Inquests held by coroners would make the biggest difference in preventing future killings involving mental health patients, according to a senior barrister.
There have been seven Welsh homicides carried out by acutely unwell mental health patients since 2016.
However none of these have received a full coroner’s inquest.
The Ministry of Justice said it could not comment on decisions by individual coroners.
A senior barrister said the Welsh government’s new system to review such cases was unlikely to be enough.
Lord Alex Carlile said it would take more to hold services to account and teach the necessary lessons.
The Welsh government said its new reviews would see learning from mental health killings “adopted throughout Wales”.
BBC Wales Investigates found one patient in Borth, Ceredigion, stabbed a stranger 10 days after being released from a psychiatric unit.
He was discharged despite doctors highlighting his “worsening mental state” and the risk he “posed with knives”.
David Fleet, who was 20 at the time, attacked Lewis Stone, 71, while he was walking his dog because of “the voices in his head”.
An internal review by Hywel Dda University Health Board into David Fleet’s care found “missed opportunities,” but lessons from the case were not shared directly with other health boards or made public.
The killing in 2019 received no coroner’s inquest hearing or independent review.
“In Wales, in my view, the biggest single difference [to preventing mental health homicides] would be to mandate that there should be a proper inquest in each case of this type,” said Lord Carlile, a previous chairman of parliamentary committees on mental health legislation.
What are coroner’s inquests?
- A coroner’s inquest is a type of investigation into any death which appears to have unknown, violent or unnatural causes
- Coroners are a type of specialist judge, most are lawyers themselves and answer only to the High Court
- Their inquests are heard in public – and can involve witnesses and evidence
- Normally they answer four questions: Who has died, how did it happen, where and when? However, some special forms of inquest can also look at whether any organisations may have been at fault in the build-up to the death
- Coroners don’t have the power to blame individuals – but can reach a “narrative” conclusion where they describe the circumstances surrounding the death – and write reports suggesting action to help prevent similar deaths
“It’s public, so it is accountable, and the evidence is tested forensically, by which I mean the barristers or solicitors can cross-examine witnesses, including expert witnesses, to ascertain that everything is revealed,” said Lord Carlile.
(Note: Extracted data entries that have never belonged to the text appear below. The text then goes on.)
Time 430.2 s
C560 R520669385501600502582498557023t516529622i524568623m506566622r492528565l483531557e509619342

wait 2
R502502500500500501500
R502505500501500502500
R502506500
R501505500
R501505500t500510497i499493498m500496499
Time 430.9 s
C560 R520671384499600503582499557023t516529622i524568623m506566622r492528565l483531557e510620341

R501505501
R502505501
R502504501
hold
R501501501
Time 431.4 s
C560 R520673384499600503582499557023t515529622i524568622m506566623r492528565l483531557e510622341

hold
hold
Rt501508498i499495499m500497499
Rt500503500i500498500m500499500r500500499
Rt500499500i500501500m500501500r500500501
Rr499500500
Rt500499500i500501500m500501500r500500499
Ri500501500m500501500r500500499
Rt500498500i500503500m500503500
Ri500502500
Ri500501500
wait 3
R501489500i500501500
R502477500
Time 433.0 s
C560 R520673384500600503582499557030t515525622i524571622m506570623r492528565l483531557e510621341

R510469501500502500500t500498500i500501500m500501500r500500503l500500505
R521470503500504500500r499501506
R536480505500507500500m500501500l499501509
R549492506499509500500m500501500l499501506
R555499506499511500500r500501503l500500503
He said it was vital to look “at the lessons from past cases”.
Several coroners’ offices told BBC Wales Live that mental health homicides which all go through the crown court were unlikely to get inquest hearings too as it risked duplicating already heard material.
However, some of the families involved are concerned.
They believe more should be done to hear about potential failings and missed opportunities in the build-up to killings.
Four months after he was discharged from a psychiatric unit, Garvey Gayle stabbed his mum Amanda multiple times and killed his father in 2020.
Amanda said the attack could have been prevented if her son had been given more support.
More than two-and-a-half years later, she is still waiting to find out if there will be a coroner’s inquest into Michael’s death.
She is worried lessons, which could help prevent similar incidents, are taking too long.
“I just want some answers about how, maybe, this could have been prevented if we’d had more help,” she said.
“There are a lot of unanswered questions at the moment we’re still waiting on.”
Amanda is now pushing for a special type of inquest, called an Article 2 inquest.
This would look at Michael’s death and whether any organisations involved in her son’s care need to make changes.
She said it was vital for her family that they learned whether anything could have been done to prevent the attack.
The Welsh government’s new process for independent reviews into these cases is supposed to take less than a year from the time they are commissioned.
Garvey Gayle’s case will be one of the first to be looked at under the new system.
Amanda said she had been told not to expect the results until after the third anniversary of Michael’s death.
She said she was “appalled” at the time it had taken.
“I don’t think it’s fair on the family at all,” Amanda added. “I don’t understand why these things have taken so long. I just hope another family doesn’t have to experience what we’re going through.”
South Wales Police, Cardiff and Vale University Health Board and the Welsh government said they could not comment on the case because of the review.
The Welsh government said its new review system would recognise the need for “greater co-ordination and communication” between organisations when investigating mental health homicides.”
A spokesperson said the new system “eliminates” the need of multiple “onerous and traumatising reviews”.
They added it will “build a greater understanding of what happened during an incident and why, and provide a clear action plan to improve services.
“Importantly, it will ensure learning is adopted throughout Wales,” they added.